L’évaluation de la sévérité d’une dysphonie a motivé la création de plusieurs questionnaires d’évaluation subjective par le locuteur de ses symptômes. Le « Voice handicap index » (ou VHI) a été introduit par Jacobson et al. 1997 [165]. Il consiste en une trentaine de questions concernant le ressenti du locuteur, ses symptômes et ses habitudes de vie. Les dix questions ayant montré le plus de corrélation avec une description acoustique et clinique de la voix ont été retenues pour former le VHI. Le Voice-Related Quality of Life (V-RQOL) consiste de la même façon en une dizaine de questions physiques et socio-émotionnelles (Hogikyan et al. 1999 [150]). Rantala et al. 1999 [280] a également mis au point un questionnaire sur la gêne ressentie par les locuteurs et leur fréquence.

Au niveau de la qualité vocale, la perception d’une fatigue chronique peut être comparable à celle d’une fatigue passagère (raucité, dureté, souffle, instabilité…). Les voix dysphoniques sont également évaluées à l’aide de l’échelle GRBAS (Hirano 1981 [147]).

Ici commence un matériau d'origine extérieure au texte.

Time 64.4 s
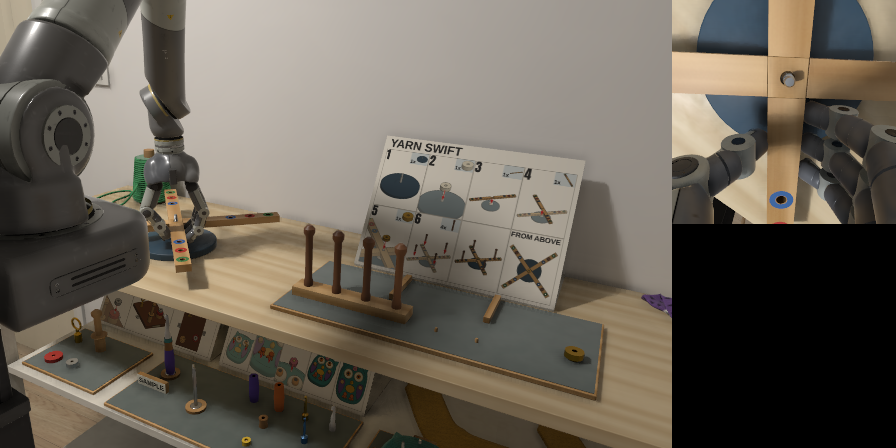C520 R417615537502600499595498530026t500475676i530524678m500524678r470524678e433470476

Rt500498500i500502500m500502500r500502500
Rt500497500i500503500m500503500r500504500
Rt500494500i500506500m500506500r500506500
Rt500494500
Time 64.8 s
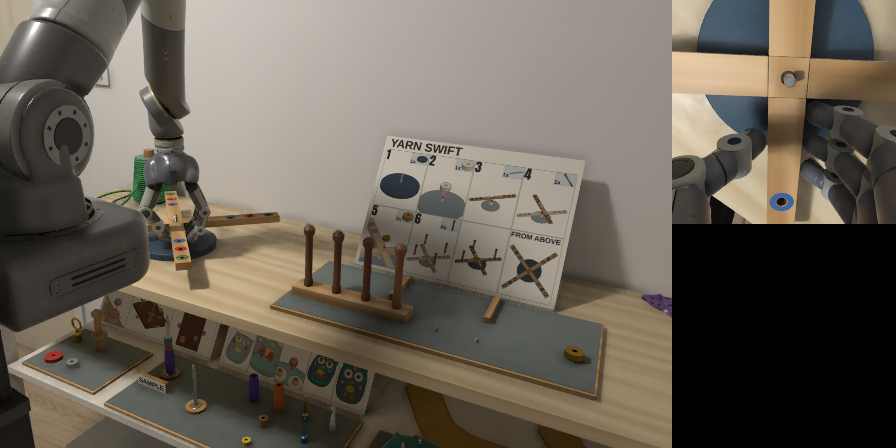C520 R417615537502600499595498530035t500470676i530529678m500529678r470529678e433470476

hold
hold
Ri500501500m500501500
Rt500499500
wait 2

Au niveau acoustique, Rantala et al. 1999 [280] ont réussi à corréler la sévérité des symptômes ressentis par les locuteurs à l’augmentation de la F0 moyenne, de l’intensité, du Jitter et du Shimmer, ainsi qu’à la réduction de l’écart type en fréquence et en intensité. Eustace et al. 1996

[85] ont également montré sur des patients un débit d’air élevé et un temps de phonation maximum réduit. Aronsson et al. 2005 [12] ont aussi observé une pression sous-glottique plus importante chez les sujets dysphoniques. Enfin Eustace et al. 1996 [85] ont mis en évidence des modes de vibration laryngée particuliers chez les sujets dysphoniques, présentant une fente glottique antérieure et/ou postérieure, ou encore en « fermeture-éclair ». Morrison 1997 [246] définit également plusieurs modes vibration des cordes vocales dans son essai de classification des dysphonies. Enfin, Mann et al. 1999 [232] observent également par vidéostroboscopie une augmentation des irrégularités sur le bord des cordes vocales après 5 jours d’efforts excessifs, des oedèmes et une réduction significative de l’amplitude de vibration.

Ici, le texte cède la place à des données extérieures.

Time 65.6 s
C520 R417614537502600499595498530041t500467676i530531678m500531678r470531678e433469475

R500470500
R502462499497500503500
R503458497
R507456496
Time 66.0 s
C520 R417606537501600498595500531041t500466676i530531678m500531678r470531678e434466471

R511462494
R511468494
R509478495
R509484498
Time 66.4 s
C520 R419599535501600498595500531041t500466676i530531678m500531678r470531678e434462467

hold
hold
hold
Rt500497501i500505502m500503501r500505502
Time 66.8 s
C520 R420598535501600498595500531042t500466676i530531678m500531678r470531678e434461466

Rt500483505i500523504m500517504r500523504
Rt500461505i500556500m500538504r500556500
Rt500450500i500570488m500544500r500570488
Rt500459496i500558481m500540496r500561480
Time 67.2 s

La dysphonie se concrétise malheureusement bien souvent par des lésions organiques observables lors d’un bilan clinique (Giovanni 2006 [113]). Les principales lésions observées sont les nodules. Il s’agit d’un épaississement de la muqueuse semblable à la corne que pourrait présenter un ouvrier là où il tient son outil (Ormezzano 2000 [262]), détecté chez 9 à 13 % des enseignants. Viennent ensuite les polypes, correspondant à une lésion de la corde vocale en

dessous de la muqueuse. Elle survient chez des locuteurs qui utilisent le 1er mécanisme laryngé avec une pression d’accolement importante.